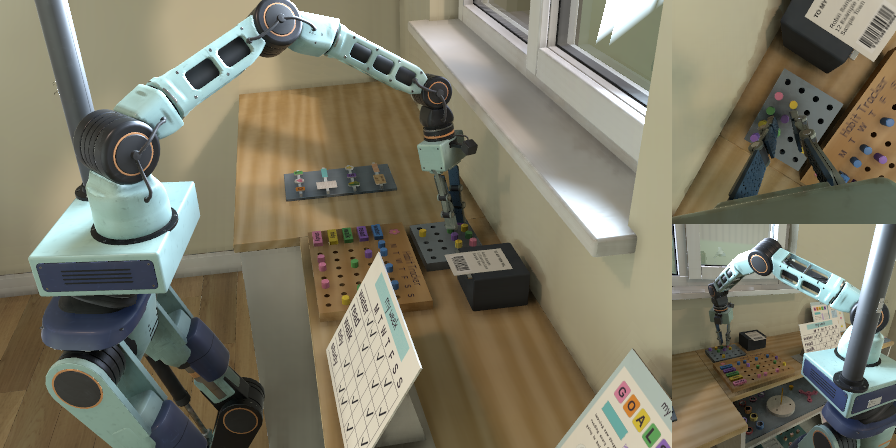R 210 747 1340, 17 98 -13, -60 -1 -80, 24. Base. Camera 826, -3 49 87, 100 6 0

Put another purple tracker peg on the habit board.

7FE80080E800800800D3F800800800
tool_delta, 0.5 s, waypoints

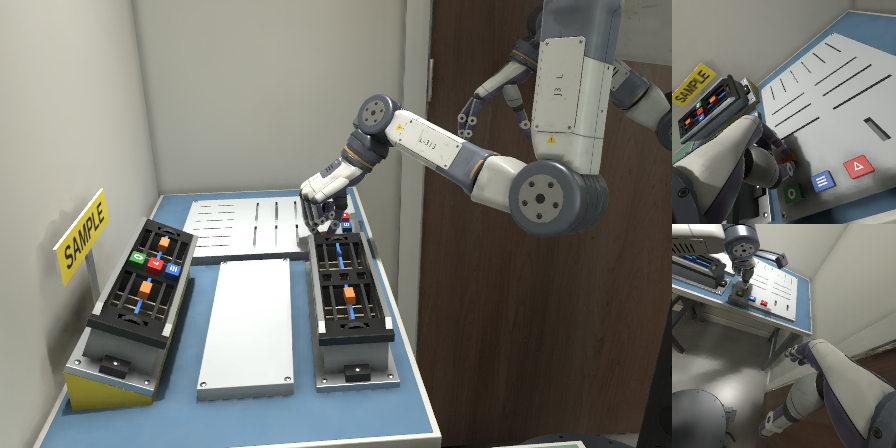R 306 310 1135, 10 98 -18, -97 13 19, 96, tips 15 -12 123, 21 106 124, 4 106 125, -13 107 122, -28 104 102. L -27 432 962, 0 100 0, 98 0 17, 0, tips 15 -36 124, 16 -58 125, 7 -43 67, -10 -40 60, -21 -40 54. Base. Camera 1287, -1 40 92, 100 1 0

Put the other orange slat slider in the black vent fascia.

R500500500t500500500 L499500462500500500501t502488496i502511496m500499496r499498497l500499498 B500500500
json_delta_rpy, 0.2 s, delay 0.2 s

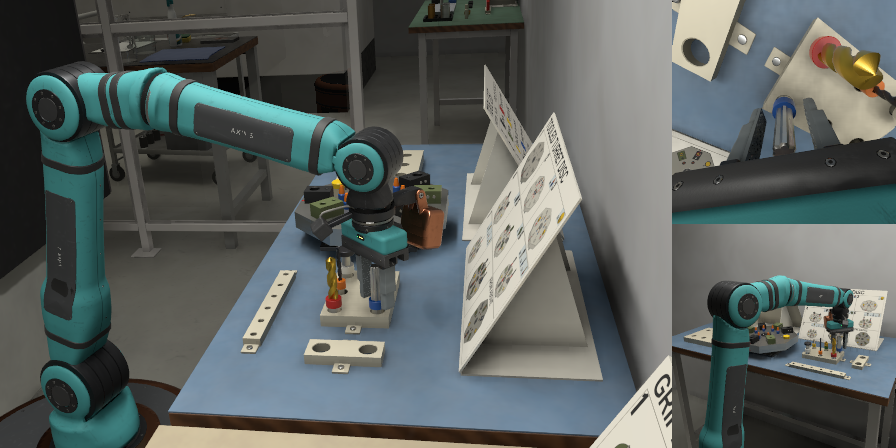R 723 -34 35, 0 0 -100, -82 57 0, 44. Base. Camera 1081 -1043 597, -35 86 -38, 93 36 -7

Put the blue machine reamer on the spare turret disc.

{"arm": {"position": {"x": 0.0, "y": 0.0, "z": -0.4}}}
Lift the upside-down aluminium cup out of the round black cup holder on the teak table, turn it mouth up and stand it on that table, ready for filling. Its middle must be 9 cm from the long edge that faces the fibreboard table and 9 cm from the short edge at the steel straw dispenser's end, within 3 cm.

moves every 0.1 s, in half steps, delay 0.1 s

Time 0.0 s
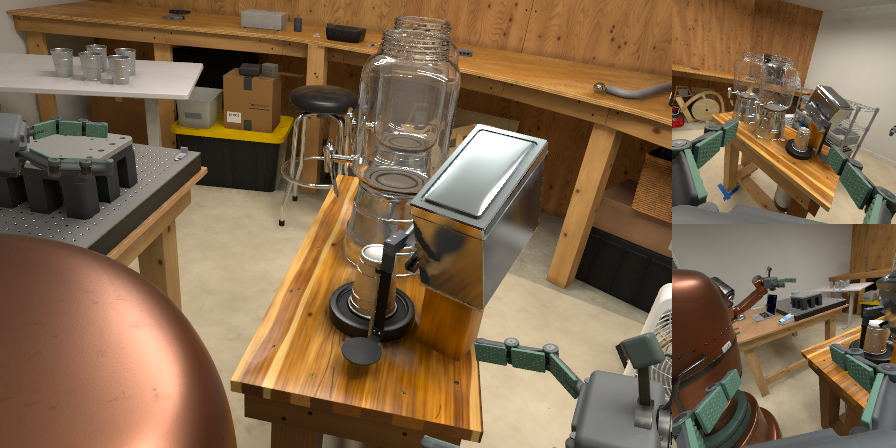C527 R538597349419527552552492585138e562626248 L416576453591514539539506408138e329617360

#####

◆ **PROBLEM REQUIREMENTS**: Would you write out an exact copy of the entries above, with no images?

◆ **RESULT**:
R 210 747 1340, 17 98 -13, -60 -1 -80, 24. Base. Camera 826, -3 49 87, 100 6 0

Put another purple tracker peg on the habit board.

7FE80080E800800800D3F800800800
tool_delta, 0.5 s, waypoints

R 306 310 1135, 10 98 -18, -97 13 19, 96, tips 15 -12 123, 21 106 124, 4 106 125, -13 107 122, -28 104 102. L -27 432 962, 0 100 0, 98 0 17, 0, tips 15 -36 124, 16 -58 125, 7 -43 67, -10 -40 60, -21 -40 54. Base. Camera 1287, -1 40 92, 100 1 0

Put the other orange slat slider in the black vent fascia.

R500500500t500500500 L499500462500500500501t502488496i502511496m500499496r499498497l500499498 B500500500
json_delta_rpy, 0.2 s, delay 0.2 s

R 723 -34 35, 0 0 -100, -82 57 0, 44. Base. Camera 1081 -1043 597, -35 86 -38, 93 36 -7

Put the blue machine reamer on the spare turret disc.

{"arm": {"position": {"x": 0.0, "y": 0.0, "z": -0.4}}}
Lift the upside-down aluminium cup out of the round black cup holder on the teak table, turn it mouth up and stand it on that table, ready for filling. Its middle must be 9 cm from the long edge that faces the fibreboard table and 9 cm from the short edge at the steel straw dispenser's end, within 3 cm.

moves every 0.1 s, in half steps, delay 0.1 s

Time 0.0 s
C527 R538597349419527552552492585138e562626248 L416576453591514539539506408138e329617360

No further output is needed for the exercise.